The vaccine, a key tool for collective immunity

Loïc Hervé notes in his messages that the health pass does not protect against contamination. This is partially true, but it should be emphasized that the Scientific Council from the start saw this tool as a means of “minimize the risk of contamination by the Sars-CoV-2 virus”, without guaranteeing to be completely protected. In the same way, moreover, as the vaccine, designed above all to protect serious forms and which only partially protects against infection.

Moreover, with regard to the objective of collective immunity, on the other hand, the senator disseminates misleading remarks. It is fair to point out that at the present time and despite the vaccination, we have failed to achieve this immunity, but this is actually not due to a lack of efficacy of the vaccine. It should no longer be explained by the excessively high proportion of French people who remain hostile to vaccination.

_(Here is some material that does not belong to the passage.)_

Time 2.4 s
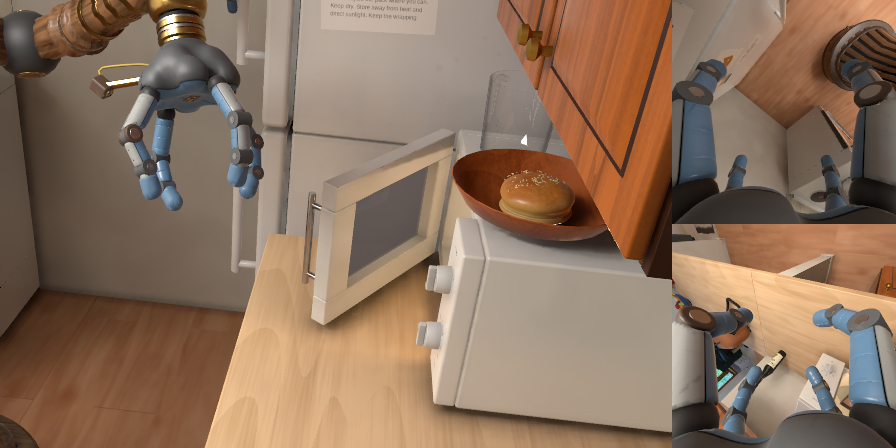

Today, experts believe that a 90% vaccinated population would be a minimum threshold to reach in order to hope for collective immunity. This is still quite a long way off due to the approximately 18 million people who today do not have a complete vaccination schedule. The opening of injections every 5-11 years could also make it possible to gradually approach 90%.

Finally, it should be noted that the virus we are now struggling with is no longer quite the same as the one that circulated at the time when vaccines were developed. “the arrival of more infectious variants has increased the proportion of the population requiring protection”Inserm immunologist Frédéric Rieux-Lauca pointed out to LCI a few days ago.